Eigenvalue analysis is often a necessary step before starting a dynamic response history analysis in OpenSees. You may want natural frequencies in order to compute Rayleigh damping coefficients, to apply modal damping, to compute modal properties, or to perform a response spectrum or modal superposition analysis.
However, eigenvalue analysis can fail, indicating a problem with your model but offering little insight into what went wrong. And even if you do use eigenvalue analysis to check your model, you still may wonder what the error message is telling you about the problem.
This post describes scenarios where an OpenSees eigenvalue analysis either fails or gives unexpected results. The scenarios are based on using OpenSees’s default eigenvalue solver, ARPACK, on a simple one-dimensional spring system with five dynamic DOFs, i.e., DOFs with mass.
The script for this model is shown below:
import openseespy.opensees as ops
k = 610
m = 1
N = 5 # Dynamic DOFs
Nmodes = 4 # Requested modes, N-1
ops.wipe()
ops.model('basic','-ndm',1,'-ndf',1)
ops.uniaxialMaterial('Elastic',1,k)
ops.node(0,0)
ops.fix(0,1)
for i in range(1,N+1):
ops.node(i,0)
ops.mass(i,m)
ops.element('zeroLength',i,i-1,i,'-mat',1,'-dir',1)
w2 = ops.eigen(Nmodes)
Using more complex frame or solid models would obscure whether failure of the eigenvalue analysis is due to modeling errors or element formulations of stiffness or mass. The eigenvalue solver does not care where the mass and stiffness come from, so a simple model is best to demonstrate failures.
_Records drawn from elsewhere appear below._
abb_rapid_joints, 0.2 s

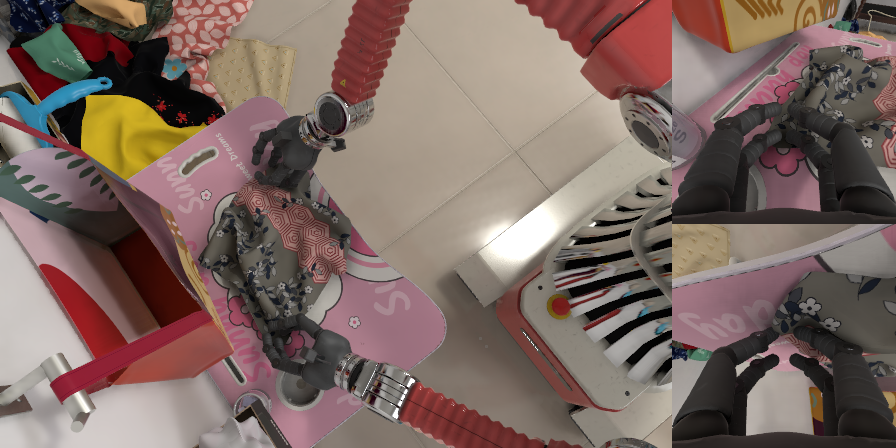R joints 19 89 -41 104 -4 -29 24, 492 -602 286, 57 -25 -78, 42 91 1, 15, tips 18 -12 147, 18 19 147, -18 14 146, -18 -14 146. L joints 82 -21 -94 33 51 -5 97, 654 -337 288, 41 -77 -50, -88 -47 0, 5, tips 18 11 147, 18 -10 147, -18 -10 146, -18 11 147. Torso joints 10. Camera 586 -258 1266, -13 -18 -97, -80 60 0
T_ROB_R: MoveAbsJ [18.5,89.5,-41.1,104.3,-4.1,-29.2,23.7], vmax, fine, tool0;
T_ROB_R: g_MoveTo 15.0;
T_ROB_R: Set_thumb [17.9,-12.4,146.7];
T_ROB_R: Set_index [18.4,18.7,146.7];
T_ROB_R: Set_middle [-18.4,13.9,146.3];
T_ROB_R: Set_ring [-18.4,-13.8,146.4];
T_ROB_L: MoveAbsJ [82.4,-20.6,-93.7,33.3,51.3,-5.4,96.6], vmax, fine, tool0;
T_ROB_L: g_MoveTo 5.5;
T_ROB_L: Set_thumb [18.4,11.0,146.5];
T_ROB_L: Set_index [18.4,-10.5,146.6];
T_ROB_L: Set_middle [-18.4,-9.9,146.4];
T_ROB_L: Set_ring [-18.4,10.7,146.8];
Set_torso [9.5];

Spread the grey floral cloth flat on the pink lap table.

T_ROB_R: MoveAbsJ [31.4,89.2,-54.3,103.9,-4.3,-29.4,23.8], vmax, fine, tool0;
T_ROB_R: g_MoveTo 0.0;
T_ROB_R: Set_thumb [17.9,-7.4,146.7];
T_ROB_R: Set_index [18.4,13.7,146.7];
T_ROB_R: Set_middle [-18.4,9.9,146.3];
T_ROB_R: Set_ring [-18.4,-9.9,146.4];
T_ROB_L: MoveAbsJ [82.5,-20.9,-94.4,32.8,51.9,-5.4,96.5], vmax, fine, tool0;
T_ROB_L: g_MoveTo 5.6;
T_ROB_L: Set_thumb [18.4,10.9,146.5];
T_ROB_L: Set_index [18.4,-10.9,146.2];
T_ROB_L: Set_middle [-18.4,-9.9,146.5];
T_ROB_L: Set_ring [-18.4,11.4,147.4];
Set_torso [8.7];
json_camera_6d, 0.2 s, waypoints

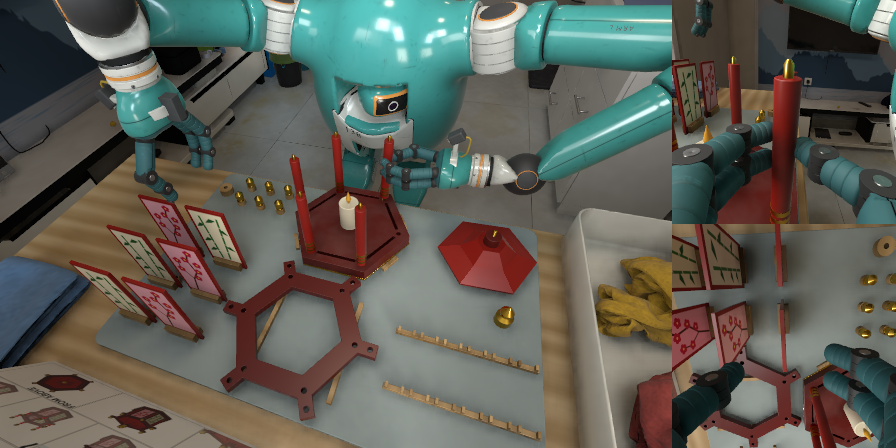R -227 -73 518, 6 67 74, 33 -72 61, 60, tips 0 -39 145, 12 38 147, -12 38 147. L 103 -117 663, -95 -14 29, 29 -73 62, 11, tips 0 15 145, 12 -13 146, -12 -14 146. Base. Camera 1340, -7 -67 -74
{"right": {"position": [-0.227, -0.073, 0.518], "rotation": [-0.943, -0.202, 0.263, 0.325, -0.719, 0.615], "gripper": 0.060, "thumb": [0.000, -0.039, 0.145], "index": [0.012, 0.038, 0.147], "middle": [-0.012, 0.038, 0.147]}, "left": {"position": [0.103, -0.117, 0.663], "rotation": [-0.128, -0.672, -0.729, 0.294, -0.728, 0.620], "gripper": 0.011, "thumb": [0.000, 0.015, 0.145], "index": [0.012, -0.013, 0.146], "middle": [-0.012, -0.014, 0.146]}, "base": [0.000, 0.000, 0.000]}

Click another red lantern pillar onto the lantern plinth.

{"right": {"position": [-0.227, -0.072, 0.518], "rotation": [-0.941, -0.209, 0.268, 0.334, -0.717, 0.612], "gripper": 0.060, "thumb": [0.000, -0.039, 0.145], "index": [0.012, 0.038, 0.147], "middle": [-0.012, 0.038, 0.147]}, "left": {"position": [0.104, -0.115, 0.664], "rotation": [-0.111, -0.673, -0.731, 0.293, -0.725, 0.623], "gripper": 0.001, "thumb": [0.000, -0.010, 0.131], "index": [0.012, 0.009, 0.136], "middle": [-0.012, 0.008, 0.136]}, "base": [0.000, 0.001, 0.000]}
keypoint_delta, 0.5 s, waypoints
As a reminder, the eigenvalue system of equations is assembled from stiffness and mass over the elements and nodes of your model.
The ARPACK eigenvalue solver uses the Lanczos algorithm to solve for the requested number of modes, or eigenpairs, $latex(\omega^2, {\bf x})$. The details of the Lanczos algorithm are not important here; however, the errors returned by ARPACK indicate how your model is ill-posed.
Dynamic DOFs
First, note that the ARPACK solver in OpenSees can compute eigenpairs for up to N-1 modes, where N is the number of dynamic DOFs. For this model with five dynamic DOFs, the four eigenvalues returned by the solver are as follows:
[49.4185721903132, 421.0699045867522, 1046.3758973065922, 1726.8063158623015]
If you ask for N modes on this or any properly defined model, you will receive the following error message:
ArpackSolver::Error with _saupd info = -3
NCV must be greater than NEV and less than or equal to N.
WARNING DirectIntegrationAnalysis::eigen() - EigenSOE failed in solve()
The wording about the size of NCV and NEV is a little cryptic, but basically it means you’re asking for too many modes.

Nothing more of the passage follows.